The works of visual artist, Quel Hynson, are featured alongside the story “The Legend of the GhostMan.” I shared the poem with her and asked her to illustrate her reactions, making her work a representation of self-study in relation to society. The violent interplay of black, red, white, and gray in the illustration of the GhostMan, juxtaposed against the smooth strokes of vibrant yellows, reds, blues, and greens of the Sun People, seem to scream subconscious truths about the state of the human condition she has witnessed. Her artistic interpretation is absolutely magnificent, and is by far the most progressive element in the project.
It could be easy to assume that the philosophy of self-study translates into a form of fierce individuality, but that is simply untrue. Life has taught me that it is impossible to know oneself without the compliment and contrast of the other. The collaboration with Krystal and Quel kept Born Again accountable to this universal truth, allowing the self to perform as plural and multifaceted.
How would you describe the relationship between art and activism?
In my world, art is the language of the spirit; freedom is where the spirit lives, and activism is the embodiment of it all.
My art is activism. I use visual journals to counter patriarchal and colonialist misrepresentations of history. I use language to take ownership of definitions and identity.

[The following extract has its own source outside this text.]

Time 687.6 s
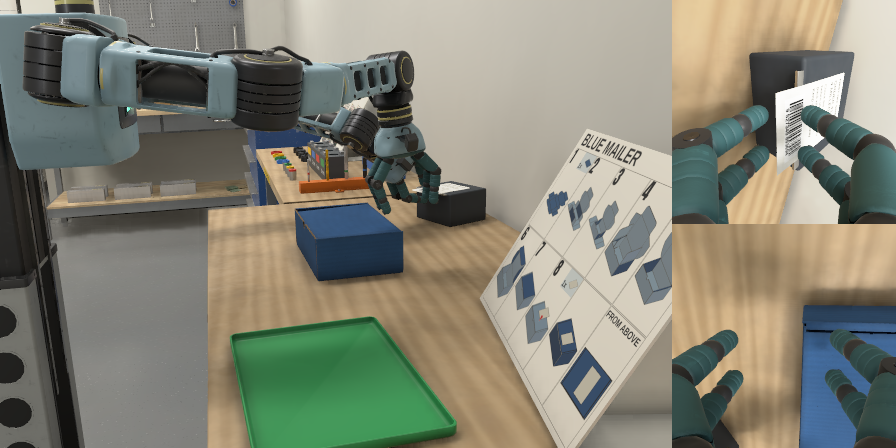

My activism is art. It is organic, unplanned, and intuitive. It is colorful and calculated and has a signature style that no one else can mimic.
I dare say art and activism are synonymous. I struggle to think of a form of art across the entirety of human existence that hasn’t been transformative in some regard. Even works that exist simply to annoy the general public are an expression of the creator’s quest for, or demonstration of, freedom.
Art is (the pursuit of) freedom.
Activism is (the pursuit of) freedom.
What advice would you give another artist who is thinking about creating a zine series?
Do it.
The only “right way” is your way.
And if you feel hesitant and find yourself wondering if anyone would care to read them, or if you’d be rejected, or ridiculed, focus on the one person who is looking for the words you are holding in your soul.
And if you need more inspiration, read Mary Helen Washington’s forward to Zora Neale Hurston’s masterpiece, Their Eyes Were Watching God. It is a beautiful reminder that sometimes we may just be ahead of our time.